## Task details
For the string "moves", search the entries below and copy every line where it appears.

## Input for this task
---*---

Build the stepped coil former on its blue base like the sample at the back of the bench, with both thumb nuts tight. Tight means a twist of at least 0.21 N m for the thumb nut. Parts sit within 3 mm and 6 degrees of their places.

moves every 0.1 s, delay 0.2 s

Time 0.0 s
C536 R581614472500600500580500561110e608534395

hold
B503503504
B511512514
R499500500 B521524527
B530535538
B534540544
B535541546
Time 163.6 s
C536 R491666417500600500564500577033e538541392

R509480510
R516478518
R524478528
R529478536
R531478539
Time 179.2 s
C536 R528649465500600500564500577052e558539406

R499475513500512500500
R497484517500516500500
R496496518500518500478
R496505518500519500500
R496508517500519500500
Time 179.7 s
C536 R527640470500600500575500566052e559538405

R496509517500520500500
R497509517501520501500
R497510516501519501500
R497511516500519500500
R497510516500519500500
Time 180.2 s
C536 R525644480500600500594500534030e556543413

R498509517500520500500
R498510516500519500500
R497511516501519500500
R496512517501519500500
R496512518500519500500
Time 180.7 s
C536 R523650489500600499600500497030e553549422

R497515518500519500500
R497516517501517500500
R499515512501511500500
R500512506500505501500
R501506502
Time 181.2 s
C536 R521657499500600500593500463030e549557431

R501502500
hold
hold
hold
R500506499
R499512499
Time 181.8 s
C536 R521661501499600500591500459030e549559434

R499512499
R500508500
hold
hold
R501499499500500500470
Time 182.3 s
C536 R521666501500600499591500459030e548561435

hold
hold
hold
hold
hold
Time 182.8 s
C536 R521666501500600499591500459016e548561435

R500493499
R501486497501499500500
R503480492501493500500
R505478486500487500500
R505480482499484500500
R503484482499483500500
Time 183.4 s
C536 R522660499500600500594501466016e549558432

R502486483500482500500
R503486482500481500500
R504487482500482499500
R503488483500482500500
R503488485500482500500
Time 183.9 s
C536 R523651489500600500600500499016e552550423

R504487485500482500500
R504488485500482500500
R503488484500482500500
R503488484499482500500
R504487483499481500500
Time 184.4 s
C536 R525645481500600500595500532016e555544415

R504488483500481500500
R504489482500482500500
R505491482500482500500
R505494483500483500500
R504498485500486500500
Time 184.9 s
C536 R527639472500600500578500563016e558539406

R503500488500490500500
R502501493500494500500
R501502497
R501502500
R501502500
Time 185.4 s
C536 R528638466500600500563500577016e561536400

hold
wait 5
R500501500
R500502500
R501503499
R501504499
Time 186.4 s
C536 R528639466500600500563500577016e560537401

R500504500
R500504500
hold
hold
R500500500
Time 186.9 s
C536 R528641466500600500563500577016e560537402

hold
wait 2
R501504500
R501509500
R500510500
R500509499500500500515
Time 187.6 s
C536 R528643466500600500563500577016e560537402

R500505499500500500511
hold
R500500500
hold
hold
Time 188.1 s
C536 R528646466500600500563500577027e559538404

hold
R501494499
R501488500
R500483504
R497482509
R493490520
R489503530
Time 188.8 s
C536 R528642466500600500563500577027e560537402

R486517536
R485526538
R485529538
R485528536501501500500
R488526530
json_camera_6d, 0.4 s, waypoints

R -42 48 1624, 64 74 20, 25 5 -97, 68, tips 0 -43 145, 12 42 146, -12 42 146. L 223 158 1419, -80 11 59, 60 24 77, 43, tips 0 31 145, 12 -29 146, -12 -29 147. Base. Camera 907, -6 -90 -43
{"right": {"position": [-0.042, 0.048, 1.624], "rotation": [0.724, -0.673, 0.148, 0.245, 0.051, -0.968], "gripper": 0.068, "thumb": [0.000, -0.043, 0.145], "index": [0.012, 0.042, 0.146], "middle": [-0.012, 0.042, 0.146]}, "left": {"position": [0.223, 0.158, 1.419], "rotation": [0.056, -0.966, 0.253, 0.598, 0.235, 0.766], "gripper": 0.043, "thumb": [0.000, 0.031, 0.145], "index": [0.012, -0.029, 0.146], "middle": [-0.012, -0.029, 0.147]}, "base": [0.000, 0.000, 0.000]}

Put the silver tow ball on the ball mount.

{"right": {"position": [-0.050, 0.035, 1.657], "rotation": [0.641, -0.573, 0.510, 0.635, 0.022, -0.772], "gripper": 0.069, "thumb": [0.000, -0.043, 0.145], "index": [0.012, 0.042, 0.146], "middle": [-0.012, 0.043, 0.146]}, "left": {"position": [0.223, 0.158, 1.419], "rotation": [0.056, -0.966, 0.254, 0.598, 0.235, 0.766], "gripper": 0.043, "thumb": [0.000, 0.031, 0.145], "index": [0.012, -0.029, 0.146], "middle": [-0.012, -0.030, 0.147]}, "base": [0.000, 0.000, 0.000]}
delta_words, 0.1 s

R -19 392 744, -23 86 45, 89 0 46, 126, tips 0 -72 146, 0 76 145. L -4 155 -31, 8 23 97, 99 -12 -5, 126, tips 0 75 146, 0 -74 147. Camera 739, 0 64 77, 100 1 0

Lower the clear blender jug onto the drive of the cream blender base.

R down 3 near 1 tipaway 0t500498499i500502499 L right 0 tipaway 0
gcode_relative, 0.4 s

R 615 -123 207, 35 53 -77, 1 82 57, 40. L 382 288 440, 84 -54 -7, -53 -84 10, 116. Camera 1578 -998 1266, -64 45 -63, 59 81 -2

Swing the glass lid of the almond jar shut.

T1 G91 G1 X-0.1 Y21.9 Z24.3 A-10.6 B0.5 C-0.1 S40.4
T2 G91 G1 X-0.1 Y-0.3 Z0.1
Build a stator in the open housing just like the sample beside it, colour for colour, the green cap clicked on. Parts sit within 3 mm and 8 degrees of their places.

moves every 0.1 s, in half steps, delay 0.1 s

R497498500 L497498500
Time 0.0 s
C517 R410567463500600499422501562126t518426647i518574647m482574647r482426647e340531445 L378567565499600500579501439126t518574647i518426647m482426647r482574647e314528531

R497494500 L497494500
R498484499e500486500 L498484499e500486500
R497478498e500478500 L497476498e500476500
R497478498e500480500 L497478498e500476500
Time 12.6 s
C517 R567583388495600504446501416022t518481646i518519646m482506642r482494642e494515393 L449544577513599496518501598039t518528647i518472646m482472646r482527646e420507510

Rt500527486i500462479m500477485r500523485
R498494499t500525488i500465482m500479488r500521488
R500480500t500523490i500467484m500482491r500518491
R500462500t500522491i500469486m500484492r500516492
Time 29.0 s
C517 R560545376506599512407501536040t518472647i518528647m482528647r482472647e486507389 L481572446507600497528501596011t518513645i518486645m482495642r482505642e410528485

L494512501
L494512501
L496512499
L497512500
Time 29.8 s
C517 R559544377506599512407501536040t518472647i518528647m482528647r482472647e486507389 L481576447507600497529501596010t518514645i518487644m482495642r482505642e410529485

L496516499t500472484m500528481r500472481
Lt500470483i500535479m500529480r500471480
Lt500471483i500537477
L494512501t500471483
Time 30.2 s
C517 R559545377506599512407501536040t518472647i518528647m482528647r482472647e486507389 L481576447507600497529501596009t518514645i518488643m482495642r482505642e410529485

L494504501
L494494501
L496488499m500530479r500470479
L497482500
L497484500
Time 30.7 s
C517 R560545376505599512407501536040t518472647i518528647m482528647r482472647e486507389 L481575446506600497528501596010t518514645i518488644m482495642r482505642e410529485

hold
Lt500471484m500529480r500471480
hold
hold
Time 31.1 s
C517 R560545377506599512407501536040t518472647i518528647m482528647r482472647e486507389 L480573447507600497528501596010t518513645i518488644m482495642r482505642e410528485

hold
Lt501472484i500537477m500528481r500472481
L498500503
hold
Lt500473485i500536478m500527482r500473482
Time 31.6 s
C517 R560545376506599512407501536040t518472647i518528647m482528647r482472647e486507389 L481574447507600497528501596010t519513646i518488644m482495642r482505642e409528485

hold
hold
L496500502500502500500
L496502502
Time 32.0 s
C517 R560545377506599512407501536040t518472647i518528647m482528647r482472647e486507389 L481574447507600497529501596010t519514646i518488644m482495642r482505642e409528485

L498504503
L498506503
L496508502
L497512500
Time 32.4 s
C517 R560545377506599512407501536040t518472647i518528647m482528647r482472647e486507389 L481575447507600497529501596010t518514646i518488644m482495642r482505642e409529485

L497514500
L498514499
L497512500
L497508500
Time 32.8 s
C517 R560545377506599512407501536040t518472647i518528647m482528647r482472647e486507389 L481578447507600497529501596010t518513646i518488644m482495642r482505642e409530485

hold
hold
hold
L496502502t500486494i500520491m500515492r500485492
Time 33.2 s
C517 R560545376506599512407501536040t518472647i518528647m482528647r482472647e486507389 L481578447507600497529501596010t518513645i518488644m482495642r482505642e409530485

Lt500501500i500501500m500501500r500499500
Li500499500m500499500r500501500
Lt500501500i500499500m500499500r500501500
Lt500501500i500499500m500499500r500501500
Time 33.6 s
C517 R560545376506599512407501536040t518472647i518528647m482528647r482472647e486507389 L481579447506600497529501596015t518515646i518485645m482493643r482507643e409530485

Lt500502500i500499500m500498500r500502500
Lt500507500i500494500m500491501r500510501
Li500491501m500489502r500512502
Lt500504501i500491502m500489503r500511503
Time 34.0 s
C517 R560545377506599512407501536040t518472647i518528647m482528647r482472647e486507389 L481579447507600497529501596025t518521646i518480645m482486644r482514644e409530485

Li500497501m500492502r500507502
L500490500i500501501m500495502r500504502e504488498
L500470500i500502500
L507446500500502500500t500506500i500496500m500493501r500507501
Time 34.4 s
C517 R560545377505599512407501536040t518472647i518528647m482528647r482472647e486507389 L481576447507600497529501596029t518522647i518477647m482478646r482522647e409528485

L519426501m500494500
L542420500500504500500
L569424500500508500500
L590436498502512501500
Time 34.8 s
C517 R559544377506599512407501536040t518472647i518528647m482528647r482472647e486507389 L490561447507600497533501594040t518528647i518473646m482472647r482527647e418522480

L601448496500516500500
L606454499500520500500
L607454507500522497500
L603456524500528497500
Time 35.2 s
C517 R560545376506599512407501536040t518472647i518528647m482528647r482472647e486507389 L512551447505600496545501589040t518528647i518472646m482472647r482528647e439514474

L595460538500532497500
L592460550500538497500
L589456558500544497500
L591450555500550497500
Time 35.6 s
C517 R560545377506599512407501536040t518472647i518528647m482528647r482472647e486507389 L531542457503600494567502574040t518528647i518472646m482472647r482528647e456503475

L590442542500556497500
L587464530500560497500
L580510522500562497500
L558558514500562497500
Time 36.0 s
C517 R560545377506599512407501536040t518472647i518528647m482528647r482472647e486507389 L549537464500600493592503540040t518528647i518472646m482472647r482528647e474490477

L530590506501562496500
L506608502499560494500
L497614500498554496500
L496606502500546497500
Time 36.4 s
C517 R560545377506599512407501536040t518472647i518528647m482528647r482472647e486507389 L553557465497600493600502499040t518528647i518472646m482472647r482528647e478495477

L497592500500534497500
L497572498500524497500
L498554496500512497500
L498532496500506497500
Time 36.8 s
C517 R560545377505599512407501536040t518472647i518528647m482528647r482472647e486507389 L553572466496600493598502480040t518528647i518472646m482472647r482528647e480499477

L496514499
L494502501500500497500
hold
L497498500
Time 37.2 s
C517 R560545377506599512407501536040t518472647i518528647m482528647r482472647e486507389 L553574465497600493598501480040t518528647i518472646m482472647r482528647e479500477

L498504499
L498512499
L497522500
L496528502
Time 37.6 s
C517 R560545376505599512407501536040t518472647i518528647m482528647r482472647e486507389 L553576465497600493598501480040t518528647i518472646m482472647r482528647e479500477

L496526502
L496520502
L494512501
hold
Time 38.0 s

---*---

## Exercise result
moves every 0.1 s, delay 0.2 s
moves every 0.1 s, in half steps, delay 0.1 s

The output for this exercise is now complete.